Phenotype Mappings

Phenotype Mapping to HPO Terms

The phenotype fields present across the four TREAT-NMD core datasets - the SMA Core Dataset, the DMD Core Dataset, the LGMD Core Dataset, and the general Neuromuscular Disease (sNMD) Dataset - were systematically extracted and mapped to terms from the Human Phenotype Ontology (HPO).

Extraction

All phenotype-related fields (i.e. the set of observable characteristics or traits of an individual) were identified and extracted from each of the four datasets. This covered clinical observations, comorbidities, and any other data elements capturing signs, symptoms, or clinically observable traits across the SMA, DMD, LGMD, and sNMD datasets.

Mapping methodology

Extracted phenotype terms were mapped to HPO terms using the EMBL-EBI Ontology Lookup Service (OLS). For each phenotype, OLS was queried to identify the most appropriate matching HPO term based on label and synonym matching. Where an exact label match was available, it was preferred. Where multiple candidate terms were returned, the most specific applicable term was selected. Further, for some terms we have identified cross references to other ontologies (e.g. SNOMED)

Cross-validation

To ensure mapping quality and consistency, all mappings were cross-checked against independent mappings produced by colleagues with prior experience in HPO annotation.
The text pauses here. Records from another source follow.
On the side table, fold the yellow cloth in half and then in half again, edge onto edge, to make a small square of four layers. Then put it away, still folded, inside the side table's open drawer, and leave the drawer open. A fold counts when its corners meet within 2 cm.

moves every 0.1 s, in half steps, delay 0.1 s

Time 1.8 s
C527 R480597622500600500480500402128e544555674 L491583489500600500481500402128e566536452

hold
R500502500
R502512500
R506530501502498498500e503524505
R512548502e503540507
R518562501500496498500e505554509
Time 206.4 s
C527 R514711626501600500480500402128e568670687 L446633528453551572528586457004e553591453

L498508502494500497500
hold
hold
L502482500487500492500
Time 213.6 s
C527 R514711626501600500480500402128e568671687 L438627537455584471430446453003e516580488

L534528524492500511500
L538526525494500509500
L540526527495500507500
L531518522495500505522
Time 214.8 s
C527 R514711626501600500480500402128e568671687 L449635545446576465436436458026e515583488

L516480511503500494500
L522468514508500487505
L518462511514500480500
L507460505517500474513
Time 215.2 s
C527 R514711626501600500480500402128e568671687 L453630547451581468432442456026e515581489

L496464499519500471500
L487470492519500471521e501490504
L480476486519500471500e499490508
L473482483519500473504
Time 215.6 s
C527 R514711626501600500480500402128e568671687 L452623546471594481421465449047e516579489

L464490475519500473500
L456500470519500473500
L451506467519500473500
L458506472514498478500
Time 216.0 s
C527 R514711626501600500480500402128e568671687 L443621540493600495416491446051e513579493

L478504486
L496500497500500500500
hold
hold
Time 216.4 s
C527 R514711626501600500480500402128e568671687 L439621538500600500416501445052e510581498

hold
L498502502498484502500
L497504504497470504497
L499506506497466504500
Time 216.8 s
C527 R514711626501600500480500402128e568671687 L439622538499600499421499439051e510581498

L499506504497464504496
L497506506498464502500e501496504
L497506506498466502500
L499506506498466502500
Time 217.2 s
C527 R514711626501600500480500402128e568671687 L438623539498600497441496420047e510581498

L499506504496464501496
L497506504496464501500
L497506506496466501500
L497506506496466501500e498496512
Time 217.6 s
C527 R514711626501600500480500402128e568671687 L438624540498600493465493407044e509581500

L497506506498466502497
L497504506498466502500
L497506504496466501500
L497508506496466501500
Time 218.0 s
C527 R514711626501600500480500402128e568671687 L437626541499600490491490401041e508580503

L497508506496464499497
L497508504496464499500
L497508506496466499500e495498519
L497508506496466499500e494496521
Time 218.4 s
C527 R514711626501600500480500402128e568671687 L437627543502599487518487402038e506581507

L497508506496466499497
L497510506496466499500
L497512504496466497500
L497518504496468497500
Discrepancies between mappings were reviewed and resolved through discussion, with the agreed term recorded as the final mapping.

Output

The result is a curated set of HPO mappings covering the phenotype content of all four TREAT-NMD core datasets, providing a standardised, interoperable representation of the clinical phenotype data captured within the TREAT-NMD registry ecosystem.